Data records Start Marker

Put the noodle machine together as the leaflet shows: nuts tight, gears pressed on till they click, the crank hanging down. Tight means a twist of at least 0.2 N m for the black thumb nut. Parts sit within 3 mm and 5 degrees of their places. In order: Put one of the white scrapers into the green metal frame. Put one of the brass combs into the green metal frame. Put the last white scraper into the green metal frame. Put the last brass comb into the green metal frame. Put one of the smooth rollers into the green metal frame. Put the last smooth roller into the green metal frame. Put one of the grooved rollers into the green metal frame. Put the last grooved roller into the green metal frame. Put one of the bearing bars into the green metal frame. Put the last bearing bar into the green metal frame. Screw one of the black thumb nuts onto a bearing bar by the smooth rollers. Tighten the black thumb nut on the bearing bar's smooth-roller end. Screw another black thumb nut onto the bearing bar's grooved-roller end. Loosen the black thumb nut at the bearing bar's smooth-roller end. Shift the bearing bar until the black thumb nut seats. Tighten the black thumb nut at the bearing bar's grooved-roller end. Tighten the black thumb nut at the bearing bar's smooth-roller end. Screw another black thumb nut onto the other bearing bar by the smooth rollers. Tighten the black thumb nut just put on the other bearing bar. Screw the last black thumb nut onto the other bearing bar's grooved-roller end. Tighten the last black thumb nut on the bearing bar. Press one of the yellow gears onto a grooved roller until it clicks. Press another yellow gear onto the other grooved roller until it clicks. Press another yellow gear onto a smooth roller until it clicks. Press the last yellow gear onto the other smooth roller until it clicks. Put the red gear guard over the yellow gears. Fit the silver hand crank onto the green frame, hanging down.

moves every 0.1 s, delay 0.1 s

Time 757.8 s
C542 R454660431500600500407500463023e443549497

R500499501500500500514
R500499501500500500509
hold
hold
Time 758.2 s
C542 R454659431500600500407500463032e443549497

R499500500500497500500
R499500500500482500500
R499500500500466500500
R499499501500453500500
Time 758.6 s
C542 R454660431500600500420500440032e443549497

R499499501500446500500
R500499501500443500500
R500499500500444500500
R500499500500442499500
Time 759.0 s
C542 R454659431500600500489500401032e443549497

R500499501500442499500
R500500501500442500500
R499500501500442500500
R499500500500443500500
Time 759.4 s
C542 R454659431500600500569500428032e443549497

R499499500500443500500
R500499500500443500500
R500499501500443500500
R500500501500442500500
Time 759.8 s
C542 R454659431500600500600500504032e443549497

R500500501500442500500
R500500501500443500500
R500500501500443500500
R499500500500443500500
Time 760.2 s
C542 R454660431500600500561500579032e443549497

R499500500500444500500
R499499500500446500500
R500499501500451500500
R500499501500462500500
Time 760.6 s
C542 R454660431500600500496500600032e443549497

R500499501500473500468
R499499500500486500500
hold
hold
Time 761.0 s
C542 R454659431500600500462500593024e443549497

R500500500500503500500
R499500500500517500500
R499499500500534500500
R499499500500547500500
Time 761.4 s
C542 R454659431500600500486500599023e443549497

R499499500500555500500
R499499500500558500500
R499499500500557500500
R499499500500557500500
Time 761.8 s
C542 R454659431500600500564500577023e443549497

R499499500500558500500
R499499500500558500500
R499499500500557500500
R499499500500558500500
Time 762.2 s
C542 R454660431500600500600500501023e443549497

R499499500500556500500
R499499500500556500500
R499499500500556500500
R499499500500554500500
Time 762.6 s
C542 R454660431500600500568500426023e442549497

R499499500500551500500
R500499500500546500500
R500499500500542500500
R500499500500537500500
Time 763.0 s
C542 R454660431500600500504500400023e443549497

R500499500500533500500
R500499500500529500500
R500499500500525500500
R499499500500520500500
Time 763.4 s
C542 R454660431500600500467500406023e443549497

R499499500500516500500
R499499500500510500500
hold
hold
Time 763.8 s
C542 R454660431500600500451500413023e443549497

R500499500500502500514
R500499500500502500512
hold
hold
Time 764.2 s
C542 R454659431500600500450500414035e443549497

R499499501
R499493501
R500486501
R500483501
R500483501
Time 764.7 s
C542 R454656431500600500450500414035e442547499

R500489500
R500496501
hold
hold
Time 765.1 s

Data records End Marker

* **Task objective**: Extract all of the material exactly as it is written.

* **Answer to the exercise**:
Put the noodle machine together as the leaflet shows: nuts tight, gears pressed on till they click, the crank hanging down. Tight means a twist of at least 0.2 N m for the black thumb nut. Parts sit within 3 mm and 5 degrees of their places. In order: Put one of the white scrapers into the green metal frame. Put one of the brass combs into the green metal frame. Put the last white scraper into the green metal frame. Put the last brass comb into the green metal frame. Put one of the smooth rollers into the green metal frame. Put the last smooth roller into the green metal frame. Put one of the grooved rollers into the green metal frame. Put the last grooved roller into the green metal frame. Put one of the bearing bars into the green metal frame. Put the last bearing bar into the green metal frame. Screw one of the black thumb nuts onto a bearing bar by the smooth rollers. Tighten the black thumb nut on the bearing bar's smooth-roller end. Screw another black thumb nut onto the bearing bar's grooved-roller end. Loosen the black thumb nut at the bearing bar's smooth-roller end. Shift the bearing bar until the black thumb nut seats. Tighten the black thumb nut at the bearing bar's grooved-roller end. Tighten the black thumb nut at the bearing bar's smooth-roller end. Screw another black thumb nut onto the other bearing bar by the smooth rollers. Tighten the black thumb nut just put on the other bearing bar. Screw the last black thumb nut onto the other bearing bar's grooved-roller end. Tighten the last black thumb nut on the bearing bar. Press one of the yellow gears onto a grooved roller until it clicks. Press another yellow gear onto the other grooved roller until it clicks. Press another yellow gear onto a smooth roller until it clicks. Press the last yellow gear onto the other smooth roller until it clicks. Put the red gear guard over the yellow gears. Fit the silver hand crank onto the green frame, hanging down.

moves every 0.1 s, delay 0.1 s

Time 757.8 s
C542 R454660431500600500407500463023e443549497

R500499501500500500514
R500499501500500500509
hold
hold
Time 758.2 s
C542 R454659431500600500407500463032e443549497

R499500500500497500500
R499500500500482500500
R499500500500466500500
R499499501500453500500
Time 758.6 s
C542 R454660431500600500420500440032e443549497

R499499501500446500500
R500499501500443500500
R500499500500444500500
R500499500500442499500
Time 759.0 s
C542 R454659431500600500489500401032e443549497

R500499501500442499500
R500500501500442500500
R499500501500442500500
R499500500500443500500
Time 759.4 s
C542 R454659431500600500569500428032e443549497

R499499500500443500500
R500499500500443500500
R500499501500443500500
R500500501500442500500
Time 759.8 s
C542 R454659431500600500600500504032e443549497

R500500501500442500500
R500500501500443500500
R500500501500443500500
R499500500500443500500
Time 760.2 s
C542 R454660431500600500561500579032e443549497

R499500500500444500500
R499499500500446500500
R500499501500451500500
R500499501500462500500
Time 760.6 s
C542 R454660431500600500496500600032e443549497

R500499501500473500468
R499499500500486500500
hold
hold
Time 761.0 s
C542 R454659431500600500462500593024e443549497

R500500500500503500500
R499500500500517500500
R499499500500534500500
R499499500500547500500
Time 761.4 s
C542 R454659431500600500486500599023e443549497

R499499500500555500500
R499499500500558500500
R499499500500557500500
R499499500500557500500
Time 761.8 s
C542 R454659431500600500564500577023e443549497

R499499500500558500500
R499499500500558500500
R499499500500557500500
R499499500500558500500
Time 762.2 s
C542 R454660431500600500600500501023e443549497

R499499500500556500500
R499499500500556500500
R499499500500556500500
R499499500500554500500
Time 762.6 s
C542 R454660431500600500568500426023e442549497

R499499500500551500500
R500499500500546500500
R500499500500542500500
R500499500500537500500
Time 763.0 s
C542 R454660431500600500504500400023e443549497

R500499500500533500500
R500499500500529500500
R500499500500525500500
R499499500500520500500
Time 763.4 s
C542 R454660431500600500467500406023e443549497

R499499500500516500500
R499499500500510500500
hold
hold
Time 763.8 s
C542 R454660431500600500451500413023e443549497

R500499500500502500514
R500499500500502500512
hold
hold
Time 764.2 s
C542 R454659431500600500450500414035e443549497

R499499501
R499493501
R500486501
R500483501
R500483501
Time 764.7 s
C542 R454656431500600500450500414035e442547499

R500489500
R500496501
hold
hold
Time 765.1 s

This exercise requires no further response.